德国社会学家乌尔里希·贝克在《风险社会》一书中首次提出“风险社会”这一概念,便在社会上产生了广泛的影响,并得到各学科的广泛认同。贝克认为:今天的社会,生活在文明的火山口上,“在现代化进程中,生产力指数式增长,使危险和潜在威胁的释放达到了一个我们前所未有的程度。”①当今时代,风险已经像空气一样弥漫在我们周围,它来自我们生活的各个领域,面对各种不可知、潜在的风险,我们应该从更广泛的文化、社会和政治领域来思考风险社会产生的理论背景及其逻辑起点,从而控制可能引发各种风险问题的产生。

一、风险社会的理论基础

纵观学术界任何一种新的社会理论的诞生都必然有其理论与现实上的背景,现代社会发展变化之快速,新的问题也随之扑面而来,但旧理论在面对新问题时不能从根本上对它进行解释。这就必须要求新的理论对其作出应答。新问题会促使人们进行理论上的探索并取得一定的学术成果,为新理论的产生准备必要的思想资料。风险社会理论也是在对当代社会问题的思考和批判继承相关理论的基础上逐渐形成的。

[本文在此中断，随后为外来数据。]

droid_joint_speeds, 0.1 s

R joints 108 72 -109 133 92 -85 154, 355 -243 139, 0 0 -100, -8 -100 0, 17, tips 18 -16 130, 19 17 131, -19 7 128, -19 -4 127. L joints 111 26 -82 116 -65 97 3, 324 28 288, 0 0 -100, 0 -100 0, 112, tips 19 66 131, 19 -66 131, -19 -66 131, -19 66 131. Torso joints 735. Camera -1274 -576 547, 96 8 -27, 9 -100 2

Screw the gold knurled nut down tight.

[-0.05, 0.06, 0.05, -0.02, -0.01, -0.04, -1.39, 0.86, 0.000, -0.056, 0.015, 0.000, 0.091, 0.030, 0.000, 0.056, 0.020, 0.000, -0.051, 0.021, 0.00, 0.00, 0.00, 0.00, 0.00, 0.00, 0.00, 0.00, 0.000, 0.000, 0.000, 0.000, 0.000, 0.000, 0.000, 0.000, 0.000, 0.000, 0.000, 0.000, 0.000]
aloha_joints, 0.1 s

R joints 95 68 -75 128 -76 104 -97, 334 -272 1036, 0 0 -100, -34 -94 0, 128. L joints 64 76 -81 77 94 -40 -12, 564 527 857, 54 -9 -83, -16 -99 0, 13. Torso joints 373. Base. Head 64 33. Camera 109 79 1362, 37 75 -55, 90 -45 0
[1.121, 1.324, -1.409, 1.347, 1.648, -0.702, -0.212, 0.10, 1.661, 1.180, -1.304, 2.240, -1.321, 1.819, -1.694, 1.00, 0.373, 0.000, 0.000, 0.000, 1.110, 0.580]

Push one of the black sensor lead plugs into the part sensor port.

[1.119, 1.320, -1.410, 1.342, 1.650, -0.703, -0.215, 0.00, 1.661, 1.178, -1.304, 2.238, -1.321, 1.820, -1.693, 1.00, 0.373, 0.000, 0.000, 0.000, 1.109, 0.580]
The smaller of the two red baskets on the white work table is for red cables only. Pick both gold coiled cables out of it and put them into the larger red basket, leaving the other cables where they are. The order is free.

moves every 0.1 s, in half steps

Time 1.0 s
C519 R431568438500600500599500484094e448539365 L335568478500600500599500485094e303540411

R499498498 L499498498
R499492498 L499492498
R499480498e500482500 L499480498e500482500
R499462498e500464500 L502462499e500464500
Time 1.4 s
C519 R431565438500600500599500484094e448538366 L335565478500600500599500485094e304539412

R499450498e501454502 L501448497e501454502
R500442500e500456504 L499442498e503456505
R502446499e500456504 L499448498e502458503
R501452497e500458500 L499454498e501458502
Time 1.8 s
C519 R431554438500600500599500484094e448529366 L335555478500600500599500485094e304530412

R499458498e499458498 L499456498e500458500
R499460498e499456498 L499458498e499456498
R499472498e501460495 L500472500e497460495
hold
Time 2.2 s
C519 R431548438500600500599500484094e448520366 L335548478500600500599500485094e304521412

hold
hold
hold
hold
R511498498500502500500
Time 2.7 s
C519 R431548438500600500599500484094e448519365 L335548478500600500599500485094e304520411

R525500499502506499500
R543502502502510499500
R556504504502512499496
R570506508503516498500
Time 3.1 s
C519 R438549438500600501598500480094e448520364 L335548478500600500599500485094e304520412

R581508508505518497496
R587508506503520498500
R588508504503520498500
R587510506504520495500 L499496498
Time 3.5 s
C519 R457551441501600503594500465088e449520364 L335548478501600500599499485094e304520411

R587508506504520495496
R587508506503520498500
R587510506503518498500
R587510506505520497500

(一)风险文化理论。风险文化理论比风险社会理论的兴起要早,它源于古代社会对礼仪、禁忌及仪式行为的人类学文化研究,在《汉书·艺文志·阴阳家》中有记载:“及拘者为之,则牵于禁忌,泥于小数,含人事而任鬼神。”②在当今的高风险社会时期,一个社会的伦理责任、政治理念、道德规则甚至审美判断都会对风险治理、风险分析和风险感知产生重要作用。风险文化理论的代表性观点认为,对风险本身的确定应该是基于风险由谁来负责,而不是从风险本身的出发,斯科特·拉什(Scott Lash)作为风险文化理论的主要代表人之一,他在继承玛丽·道格拉斯文化理论基础之上提出自己见解,他认为对风险本身的确定应该是基于风险由谁来负责,而不是从风险本身出发。其理论观点还认为等级制度主义者和市场个人主义者是构成风险文化的主流和中心,但两者的观点则不同,等级制度主义者认为外来者和罪犯是构成风险的主要来源,但市场个人主义者则认为社会福利制度的不完善而造成当代社会风险。风险文化理论还认为包括第三类的自然风险,道格拉斯认为这类风险产生的主要来源是社会主流和社会中心对处在社会边缘部落这一社会群体的无视。这类风险来源于社会底层和遭遇不幸的人或生活处在没安全感状态的群体,以道格拉斯为主要代表的风险文化理论认为社会混乱不堪的无序状态正是这第三种文化造成的。斯科特·拉什则进一步提出自己的观点,指出在风险文化时代,针对这一特定的社会群体必须依靠固定的法规或制度化来实行治理。因为在这时期,所有的社会群体希望社会应是平等而不是等级制度森严的秩序。所以风险文化并不是简单等同于风险意识,他们之间存在的差别是“谁应该为风险负责”、“应该谴责谁”。可以看出风险文化更多的是从责任主体的角度去认定风险归因,如此看来,风险文化所认定的那些底层社会成员的不确定性也许只是一盘散沙式的集合体,他们不太关心自身的实际利益,而只是对未来抱有美好的幻想而已,所以风险文化实质上是对美学意义上的反思与自身。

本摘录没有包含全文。